24 According to settled case-law, even though, according to their wording, the provisions of the Treaty concerning freedom of establishment are directed to ensuring that foreign nationals and companies are treated in the host Member State in the same way as nationals of that State, they also prohibit the Member State of origin from hindering the establishment in another Member State of one of its nationals or of a company incorporated under its legislation (see, inter alia, Case C-264/96 ICI [1998] ECR I-4695, paragraph 21; Marks & Spencer, cited above, paragraph 31; and Cadbury Schweppes and Cadbury Schweppes Overseas, cited above, paragraph 42).

25 As both the Netherlands Government and the Commission have pointed out, a national measure such as that at issue in the main proceedings, which prevents the taking into account, for the purposes of the application of the wage rules, of remuneration paid to employees of a branch established in a non-member country, has the principal effect of making the establishment of a branch by a Swedish company in a non-member country less attractive, this kind of establishment of a branch being such as to place the shareholders of the company in a less favourable tax position than it would be in if the branch had been located in Sweden or another Member State.

26 In discouraging the creation of branches outside of the Union, the measure at issue in the main proceedings fundamentally affects freedom of establishment and therefore comes solely within the scope of the Treaty provisions relating to that freedom.

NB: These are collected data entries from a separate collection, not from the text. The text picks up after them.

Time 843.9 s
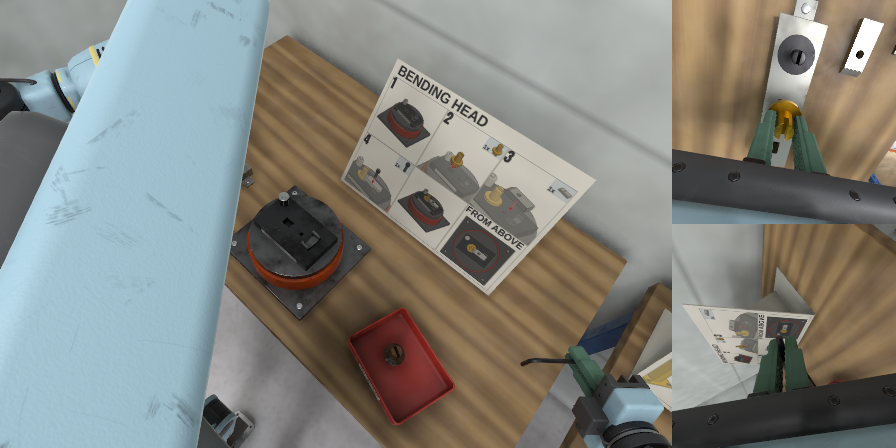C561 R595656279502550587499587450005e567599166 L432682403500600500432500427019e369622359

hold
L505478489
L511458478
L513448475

27 If, as submitted by the applicants, that national measure has restrictive effects on the free movement of capital, such effects must be seen as an unavoidable consequence of any restriction on freedom of establishment and do not justify an examination of that measure in the light of Articles 56 EC and 58 EC (see, to that effect, Cadbury Schweppes and Cadbury Schweppes Overseas, cited above, paragraph 33; Case C-452/04 Fidium Finanz [2006] ECR I-9521, paragraphs 48 and 49; and Case C-524/04 Test Claimants in the Thin Cap Group Litigation [2007] ECR I-2107, paragraph 34).

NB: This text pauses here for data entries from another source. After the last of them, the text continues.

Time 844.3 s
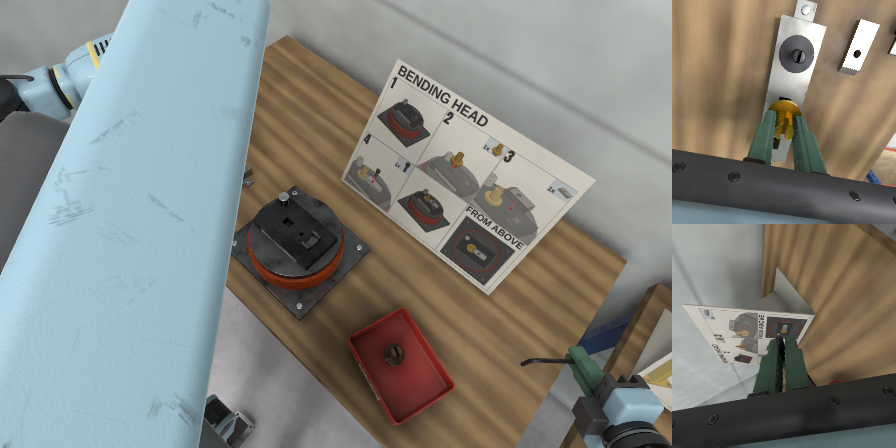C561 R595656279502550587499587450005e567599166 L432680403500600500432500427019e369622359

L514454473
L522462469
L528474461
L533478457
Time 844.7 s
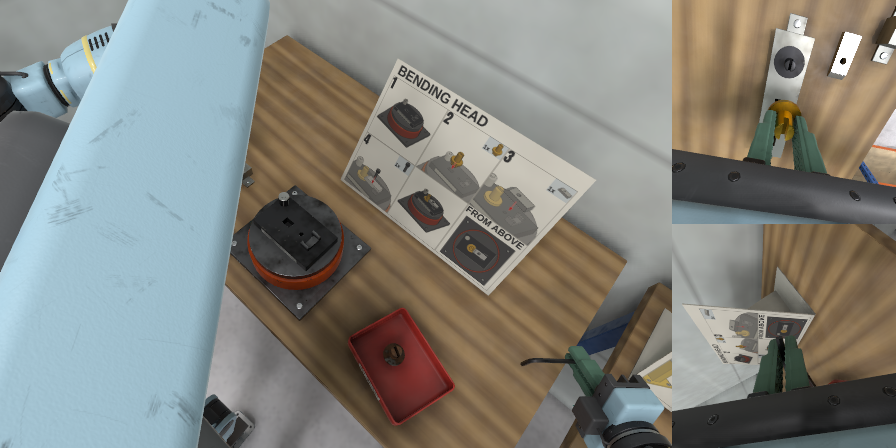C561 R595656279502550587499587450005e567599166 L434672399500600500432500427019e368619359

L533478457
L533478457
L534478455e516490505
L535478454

28 Consequently, there is no need to examine the national measure at issue in the main proceedings in the light of the provisions of the Treaty on free movement of capital.

29 As regards the chapter of the Treaty relating to freedom of establishment, it does not contain any provision which extends the scope of its provisions to situations concerning the establishment of a company of a Member State in a non-member country. Accordingly, Article 43 EC et seq. may not be relied upon in a situation such as the one at issue in the main proceedings.

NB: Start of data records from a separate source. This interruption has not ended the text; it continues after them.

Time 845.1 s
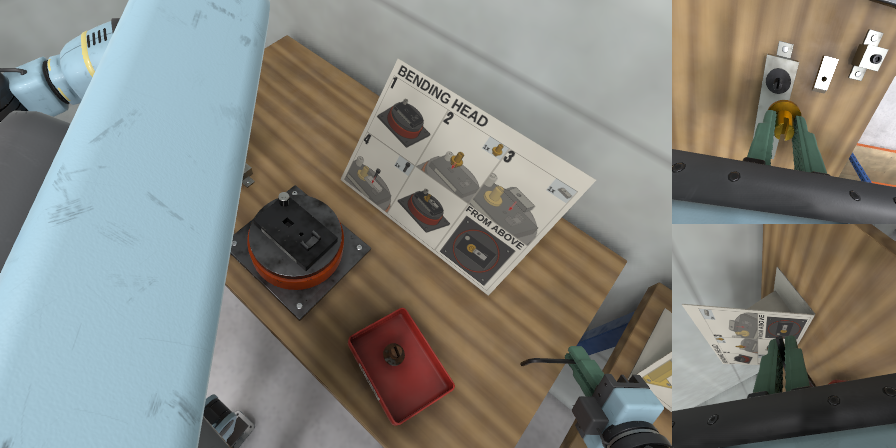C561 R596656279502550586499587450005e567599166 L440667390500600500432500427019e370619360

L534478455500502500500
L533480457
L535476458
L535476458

30 In the light of the foregoing, the answer to the questions referred must be that a national measure which, within the framework of taxation on share dividends as income from assets up to a flat-rate yield calculated by applying a specific percentage to a base including, in addition to the capital invested by the shareholder, a fraction of the remuneration paid to employees of the company issuing the dividends, does not permit the taking into account of the salaries of workers employed in a branch of that company, or by a subsidiary of it, in a non-member country, fundamentally affects freedom of establishment within the meaning of Article 43 EC et seq.. Those articles may not be relied upon in a situation involving the establishment of a company of a Member State in a non-member country.

Costs

31 Since these proceedings are, for the parties to the main proceedings, a step in the action pending before the national court, the decision on costs is a matter for that court. Costs incurred in submitting observations to the Court, other than the costs of those parties, are not recoverable.